By Evan Falchuk
Do doctors really listen to their patients? A provocative new book, When Doctors Don’t Listen, says it’s all too easy for doctors to rush through the decision-making process – causing misdiagnosis and needless suffering.
It doesn’t have to be this way.
One of the best doctor-bloggers out there, Davis Liu, observed that while patients have to be engaged in the process of helping get the right diagnosis, it is doctors
who will need to take responsibility of getting the right patient history, have the ability to decide when someone does and does not fit the clinical protocol, and when the medical culture hierarchy is too stifling and too rigid to allow dissention (like a resident physician questioning an attending, a nurse to doctor about the right course of action) to allow the better decision to surface, that will also make the difference.
This isn’t easy, but too many of the policy decisions in recent decades have made this process harder – and we’re starting to see the results. Today, one in four patients misdiagnosed, and research shows the biggest driver of misdiagnosis are mistakes in thinking to which doctors, like the rest of us, are very susceptible.

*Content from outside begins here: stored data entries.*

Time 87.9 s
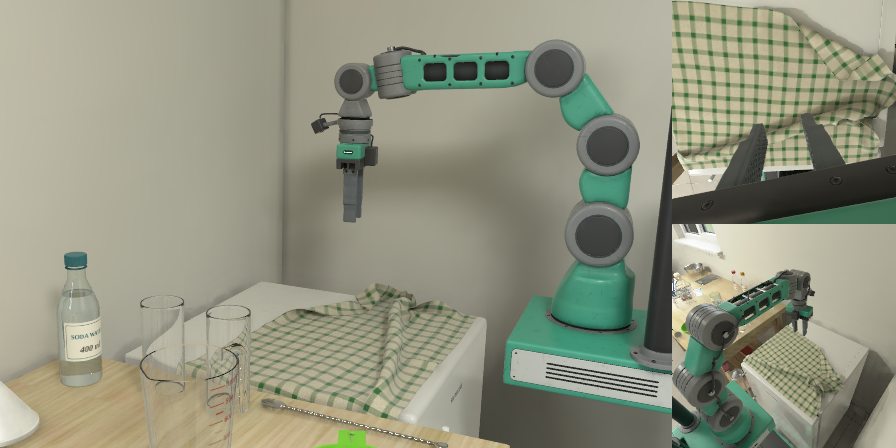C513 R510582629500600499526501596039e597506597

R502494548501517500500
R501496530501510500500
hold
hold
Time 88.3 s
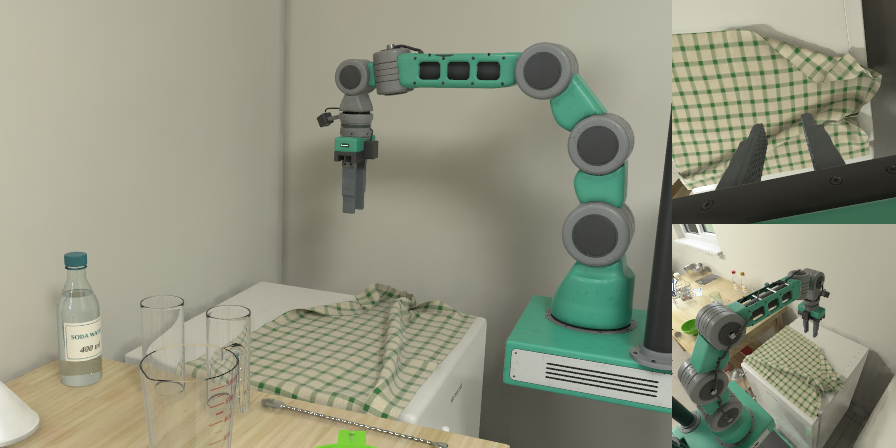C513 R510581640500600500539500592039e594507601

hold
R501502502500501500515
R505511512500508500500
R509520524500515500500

Researchers call them “cognitive biases,” a well-defined set of ways the human mind plays tricks on you. They’re worse when you make a person decide something fast. As in: quick, what weighs more, a pound of feathers, or a pound of rocks? An easy question, sure, but it’s also easy to get wrong if you don’t stop to think for a second. Doctors deal with far, far more complicated questions, often without nearly enough time to stop and think. Education, training, and experience help, but doctors are all human, after all.
Dr. Robert Centor – a highly experienced, trained doctor who teaches and writes about this problem still ran into it himself with a patient of his:
So I share an important lesson. When you think you have found the answer, ask yourself whether there are other alternatives. We did not close down our search. The alternative diagnosis fits some of the data well, but there are a few confusing clues. I think in retrospect that I did not give enough weight to one symptom that fits the new diagnosis significantly better than the first “aha” moment.
This is a treatable disease and we can expect the patient to do well. As I said in my first post, persistence trumps brilliance. We were not so brilliant as we were stubborn and persistent.